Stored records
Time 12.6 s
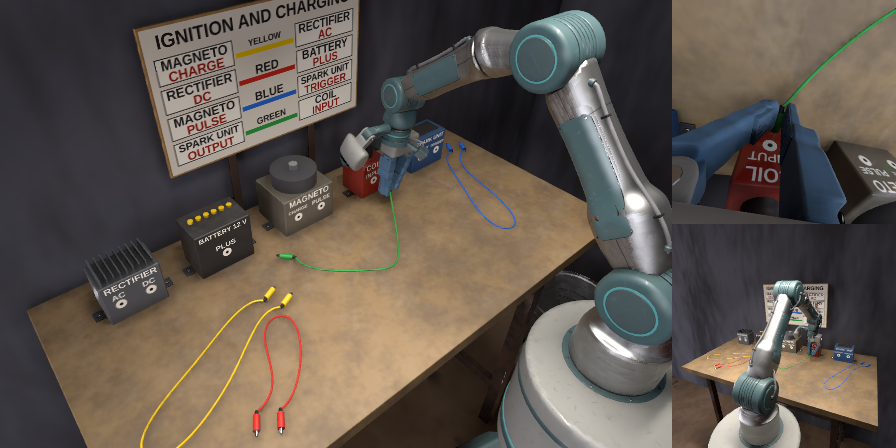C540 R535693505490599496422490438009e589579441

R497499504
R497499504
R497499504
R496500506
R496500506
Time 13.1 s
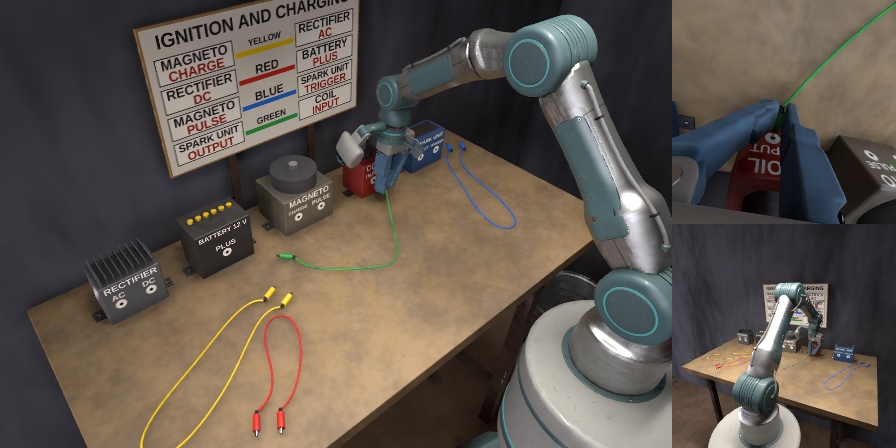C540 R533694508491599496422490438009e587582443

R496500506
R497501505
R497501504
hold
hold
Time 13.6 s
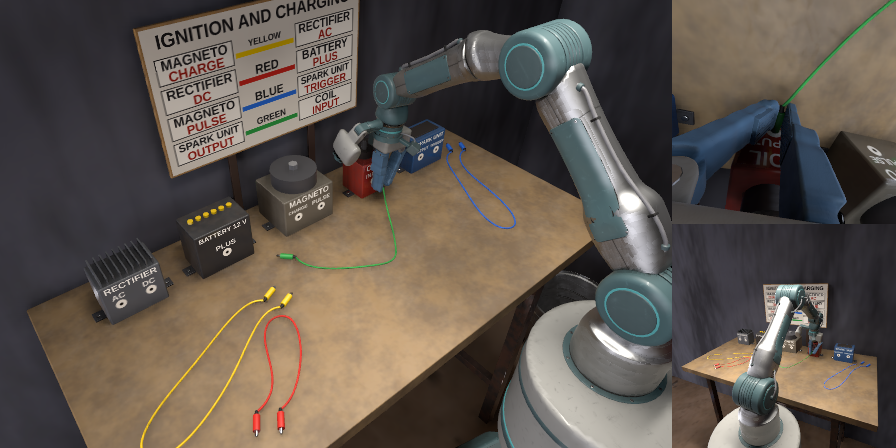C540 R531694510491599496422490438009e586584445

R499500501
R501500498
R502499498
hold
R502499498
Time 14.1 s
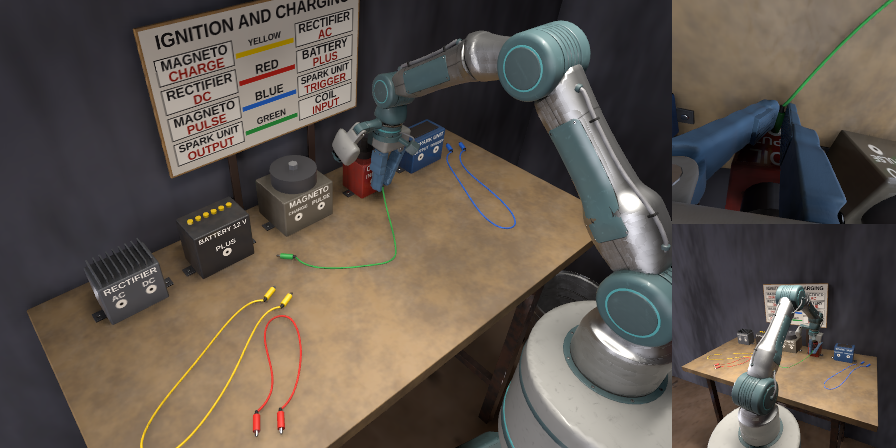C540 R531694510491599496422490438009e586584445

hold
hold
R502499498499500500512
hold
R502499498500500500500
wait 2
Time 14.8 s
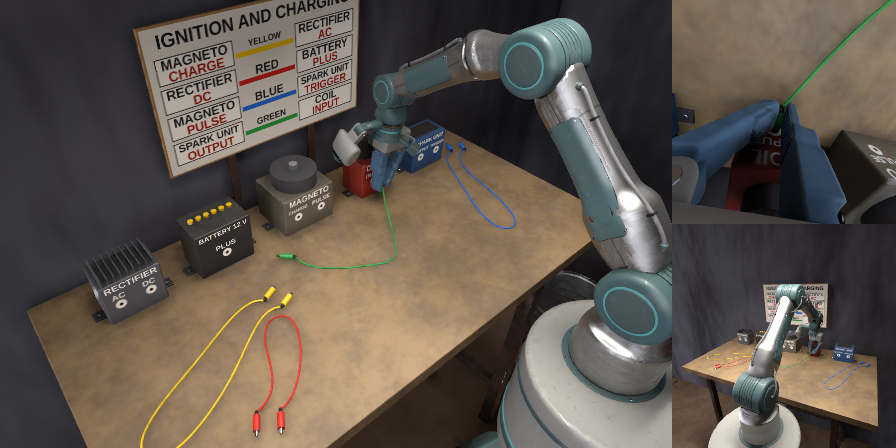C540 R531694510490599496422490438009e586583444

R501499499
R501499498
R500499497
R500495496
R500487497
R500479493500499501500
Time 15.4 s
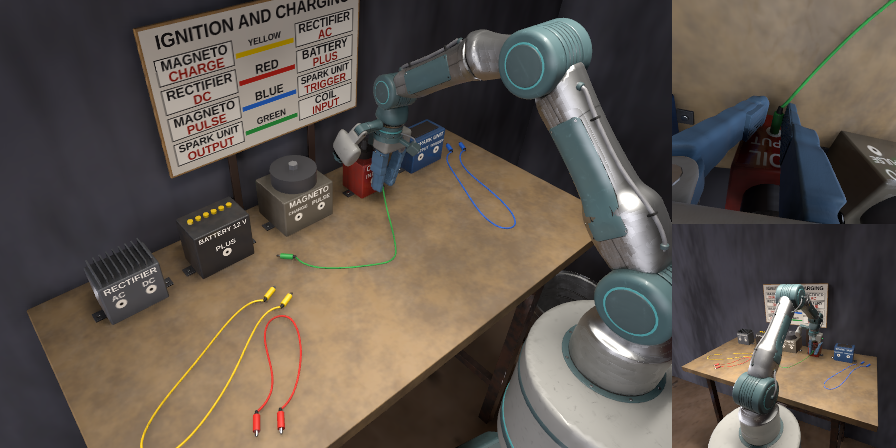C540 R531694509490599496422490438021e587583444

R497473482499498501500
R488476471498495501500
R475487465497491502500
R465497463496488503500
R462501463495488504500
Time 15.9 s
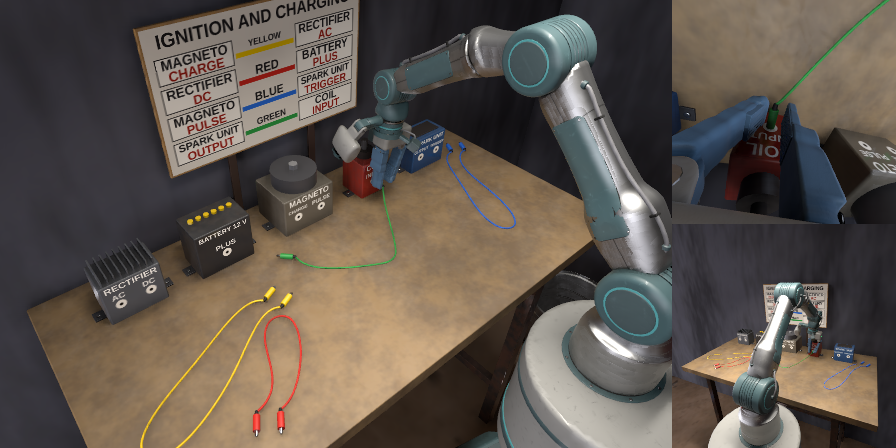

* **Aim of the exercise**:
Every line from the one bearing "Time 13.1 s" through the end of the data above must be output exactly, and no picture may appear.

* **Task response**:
Time 13.1 s
C540 R533694508491599496422490438009e587582443

R496500506
R497501505
R497501504
hold
hold
Time 13.6 s
C540 R531694510491599496422490438009e586584445

R499500501
R501500498
R502499498
hold
R502499498
Time 14.1 s
C540 R531694510491599496422490438009e586584445

hold
hold
R502499498499500500512
hold
R502499498500500500500
wait 2
Time 14.8 s
C540 R531694510490599496422490438009e586583444

R501499499
R501499498
R500499497
R500495496
R500487497
R500479493500499501500
Time 15.4 s
C540 R531694509490599496422490438021e587583444

R497473482499498501500
R488476471498495501500
R475487465497491502500
R465497463496488503500
R462501463495488504500
Time 15.9 s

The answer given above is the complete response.